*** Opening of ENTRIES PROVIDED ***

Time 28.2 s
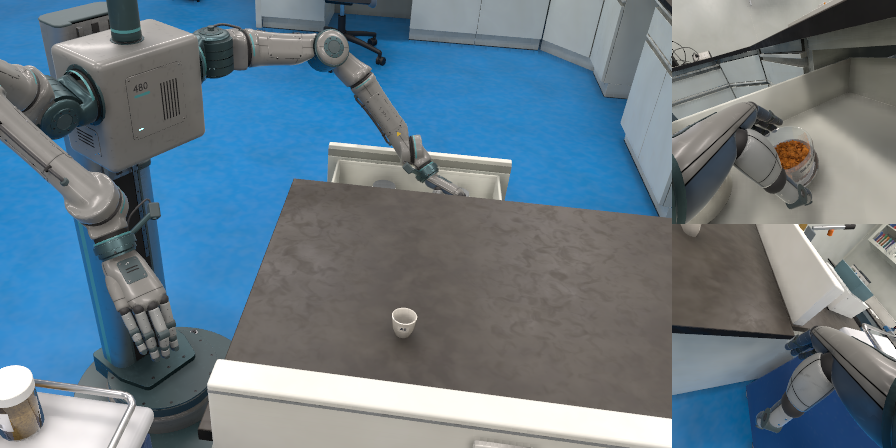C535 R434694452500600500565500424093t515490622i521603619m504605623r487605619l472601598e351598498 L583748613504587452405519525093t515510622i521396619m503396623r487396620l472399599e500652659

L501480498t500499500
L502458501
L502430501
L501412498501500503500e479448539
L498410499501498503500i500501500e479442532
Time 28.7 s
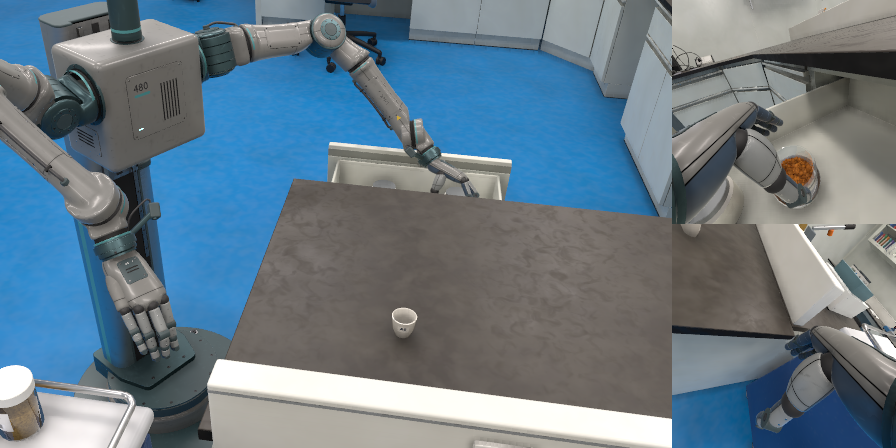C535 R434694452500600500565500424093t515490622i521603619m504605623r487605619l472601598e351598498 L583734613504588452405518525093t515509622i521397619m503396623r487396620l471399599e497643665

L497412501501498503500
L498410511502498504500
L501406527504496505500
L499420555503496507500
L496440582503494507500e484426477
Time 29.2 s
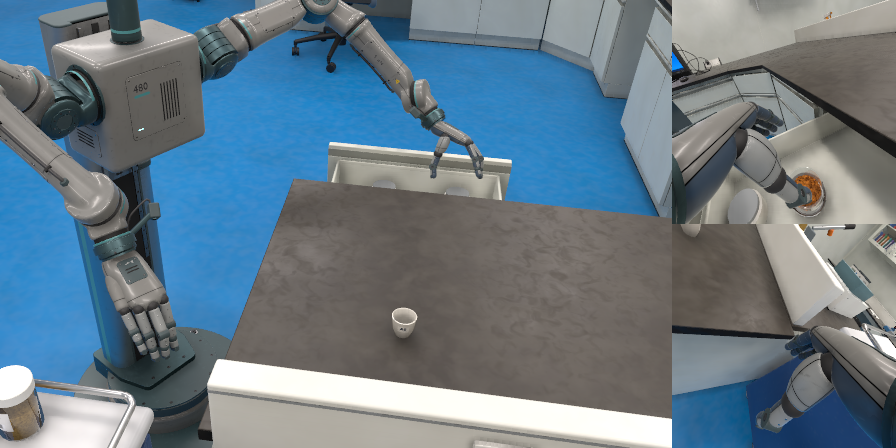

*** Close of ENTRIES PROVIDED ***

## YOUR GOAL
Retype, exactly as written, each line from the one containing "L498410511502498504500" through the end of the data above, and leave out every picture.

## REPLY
L498410511502498504500
L501406527504496505500
L499420555503496507500
L496440582503494507500e484426477
Time 29.2 s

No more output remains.